Mi referencia a la sobremodulación de su voz se reduce, estrictamente, al escenario paternal. Sus regaños, como de padre a hijo, casi siempre con razón, tienen una desafinación y volumen que taladran el cerebro. “No se la embarre con papito”, les decían ‘Pacho’ Tulande, Victor J. y Juan Manuel Ruiz, a los periodistas que descuidaban algún detalle en la confección o la difusión de las noticias.
Se transformaba inmediatamente y no podía disimularlo. Además, porque su franqueza tampoco se lo permite. Imagínense semejante desafío de estos mortales: escribir y hablar al aire con un maestro de maestros como jefe. Ciertamente, también es una gran oportunidad.
Juan Antonio es un mítico personaje, poseedor de una magia arrolladora que arrasa hasta con el más colosal sentimiento humano de resistencia al encanto. Nadie que se acerque a él puede evitar la atracción que genera su figura de sabio milenario y su prosa suave y lúcida.
Su inteligencia natural y su memoria fotográfica constituyen la más sorprendente mixtura que ser humano alguno ostente. Como en reveladora evolución alquímica, su cerebro guarda con precisión el más exquisito y codiciado archivo de información universal.
Escribe como los dioses y conversa con la gracia de las diosas, tanto que su disfonía es un adobo para su rica parla. Humilde pero orgulloso, tierno pero inflexible. Pasivo pero fogoso. Su efervescencia febril pero fugaz, asusta. Dispara a quemarropa, con franqueza y sin ahorro de emociones. Sus inolvidables furruscas, ¡Madre santa! humedecieron muchos ojos en RCN. Lamentablemente es perfecto, luego nunca se equivoca, y siempre tiene la razón.

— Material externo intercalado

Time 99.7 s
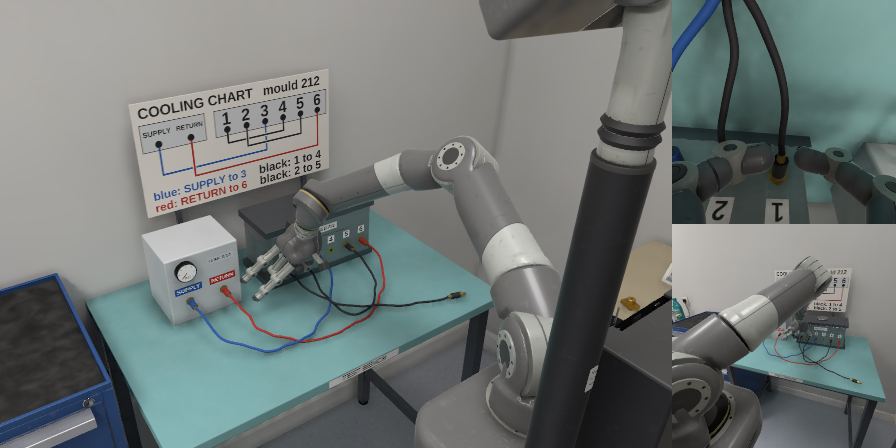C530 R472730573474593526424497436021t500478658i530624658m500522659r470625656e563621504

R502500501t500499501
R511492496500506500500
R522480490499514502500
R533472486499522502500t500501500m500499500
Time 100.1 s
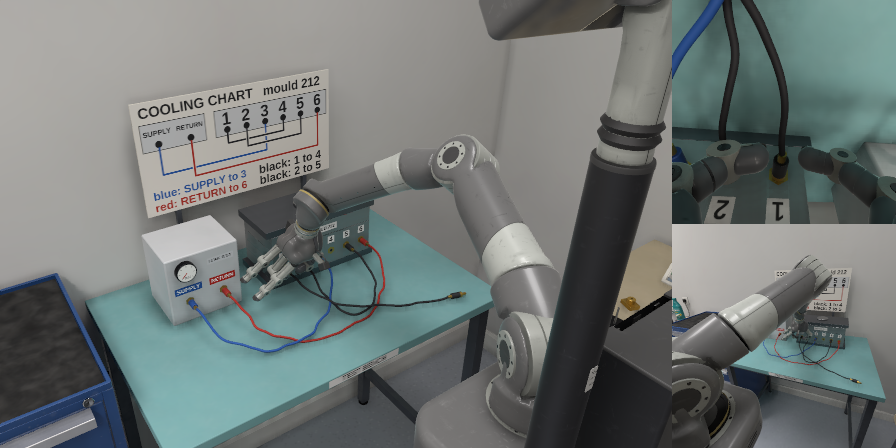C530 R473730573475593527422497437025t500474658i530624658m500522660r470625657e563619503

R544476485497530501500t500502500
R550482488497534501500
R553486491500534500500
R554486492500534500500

Es inmortal, y por ello sería maravilloso, antes del viaje final en el que se nos adelantó recientemente mi amigo Alberto Duque López, tan natural para los que como yo, sí morimos, volver a compartir con el maestro, el consejero, el amigo probo, en ocasiones sentimental, y cómplice. El contador de historias. El maestro del gracejo y del comentario picante. Maestro de maestros. Mi maestro Juan Gossaín, quien, parodiando la dedicatoria de Gabo para el Maestro Escalona en Cien Años de Soledad, es el ser humano que más admiro en el mundo.